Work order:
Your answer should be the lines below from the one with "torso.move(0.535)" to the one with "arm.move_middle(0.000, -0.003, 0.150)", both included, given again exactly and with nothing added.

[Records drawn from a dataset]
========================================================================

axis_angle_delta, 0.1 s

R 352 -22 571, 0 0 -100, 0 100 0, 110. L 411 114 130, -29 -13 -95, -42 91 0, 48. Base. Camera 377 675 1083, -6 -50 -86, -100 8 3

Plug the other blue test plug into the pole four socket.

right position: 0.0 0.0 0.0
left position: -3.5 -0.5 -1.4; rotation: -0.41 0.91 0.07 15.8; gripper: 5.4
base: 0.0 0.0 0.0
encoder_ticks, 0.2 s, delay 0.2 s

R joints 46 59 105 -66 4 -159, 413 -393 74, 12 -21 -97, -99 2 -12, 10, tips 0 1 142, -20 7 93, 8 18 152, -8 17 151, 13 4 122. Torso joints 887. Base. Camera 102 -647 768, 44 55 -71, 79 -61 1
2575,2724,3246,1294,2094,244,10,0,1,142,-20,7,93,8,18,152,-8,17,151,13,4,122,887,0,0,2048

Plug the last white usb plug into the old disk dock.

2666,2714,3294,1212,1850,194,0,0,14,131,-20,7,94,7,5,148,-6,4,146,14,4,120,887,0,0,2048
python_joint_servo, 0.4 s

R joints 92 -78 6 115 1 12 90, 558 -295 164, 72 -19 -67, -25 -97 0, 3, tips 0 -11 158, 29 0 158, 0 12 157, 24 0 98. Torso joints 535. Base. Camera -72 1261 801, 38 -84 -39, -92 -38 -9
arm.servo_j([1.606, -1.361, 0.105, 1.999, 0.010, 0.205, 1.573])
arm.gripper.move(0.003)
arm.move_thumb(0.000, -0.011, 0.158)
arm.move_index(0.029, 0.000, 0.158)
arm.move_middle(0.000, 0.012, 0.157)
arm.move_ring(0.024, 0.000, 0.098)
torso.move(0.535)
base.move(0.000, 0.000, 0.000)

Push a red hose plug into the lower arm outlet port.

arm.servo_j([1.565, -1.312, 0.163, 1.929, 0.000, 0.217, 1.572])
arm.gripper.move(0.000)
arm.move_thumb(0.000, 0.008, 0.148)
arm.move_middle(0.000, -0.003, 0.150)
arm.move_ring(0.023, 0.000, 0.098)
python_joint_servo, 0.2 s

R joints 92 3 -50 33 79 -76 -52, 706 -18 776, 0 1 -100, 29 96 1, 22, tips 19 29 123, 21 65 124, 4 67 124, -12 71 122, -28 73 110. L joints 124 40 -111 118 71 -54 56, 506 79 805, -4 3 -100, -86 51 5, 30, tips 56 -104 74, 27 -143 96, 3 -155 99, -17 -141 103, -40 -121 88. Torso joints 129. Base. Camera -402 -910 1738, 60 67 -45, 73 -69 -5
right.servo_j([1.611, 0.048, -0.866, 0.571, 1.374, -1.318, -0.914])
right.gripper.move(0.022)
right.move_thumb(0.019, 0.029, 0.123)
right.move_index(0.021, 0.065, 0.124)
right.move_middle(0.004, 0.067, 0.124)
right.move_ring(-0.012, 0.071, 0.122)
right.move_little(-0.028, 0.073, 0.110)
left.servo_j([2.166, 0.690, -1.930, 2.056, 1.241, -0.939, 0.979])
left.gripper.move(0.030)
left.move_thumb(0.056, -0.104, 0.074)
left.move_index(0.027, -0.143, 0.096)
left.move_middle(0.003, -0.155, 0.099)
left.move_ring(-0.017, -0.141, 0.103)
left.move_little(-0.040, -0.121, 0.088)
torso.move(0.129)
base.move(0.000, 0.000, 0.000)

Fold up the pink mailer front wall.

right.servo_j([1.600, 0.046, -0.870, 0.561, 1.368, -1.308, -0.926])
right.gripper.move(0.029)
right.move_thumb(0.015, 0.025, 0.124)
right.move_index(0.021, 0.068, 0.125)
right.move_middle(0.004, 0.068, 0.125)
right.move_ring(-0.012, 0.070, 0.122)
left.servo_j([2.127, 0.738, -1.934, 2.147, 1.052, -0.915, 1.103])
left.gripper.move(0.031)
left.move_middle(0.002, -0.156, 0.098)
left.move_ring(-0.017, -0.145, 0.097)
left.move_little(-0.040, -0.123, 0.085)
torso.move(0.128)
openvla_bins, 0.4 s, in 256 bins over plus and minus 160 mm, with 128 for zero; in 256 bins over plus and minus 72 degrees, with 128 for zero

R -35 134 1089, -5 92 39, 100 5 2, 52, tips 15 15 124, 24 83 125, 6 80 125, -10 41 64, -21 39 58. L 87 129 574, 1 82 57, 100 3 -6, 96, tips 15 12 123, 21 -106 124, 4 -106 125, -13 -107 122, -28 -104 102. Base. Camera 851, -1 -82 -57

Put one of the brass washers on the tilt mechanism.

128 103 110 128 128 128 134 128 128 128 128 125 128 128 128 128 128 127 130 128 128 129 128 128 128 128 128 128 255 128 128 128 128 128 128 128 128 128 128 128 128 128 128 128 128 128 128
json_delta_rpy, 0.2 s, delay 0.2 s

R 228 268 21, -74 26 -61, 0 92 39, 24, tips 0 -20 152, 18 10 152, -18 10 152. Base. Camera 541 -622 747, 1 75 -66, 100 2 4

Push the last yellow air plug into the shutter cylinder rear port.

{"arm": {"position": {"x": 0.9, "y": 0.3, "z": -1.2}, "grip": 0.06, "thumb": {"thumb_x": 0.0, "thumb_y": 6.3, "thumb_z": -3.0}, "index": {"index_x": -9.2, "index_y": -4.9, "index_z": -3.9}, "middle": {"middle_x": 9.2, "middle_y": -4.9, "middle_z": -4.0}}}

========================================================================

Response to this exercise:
torso.move(0.535)
base.move(0.000, 0.000, 0.000)

Push a red hose plug into the lower arm outlet port.

arm.servo_j([1.565, -1.312, 0.163, 1.929, 0.000, 0.217, 1.572])
arm.gripper.move(0.000)
arm.move_thumb(0.000, 0.008, 0.148)
arm.move_middle(0.000, -0.003, 0.150)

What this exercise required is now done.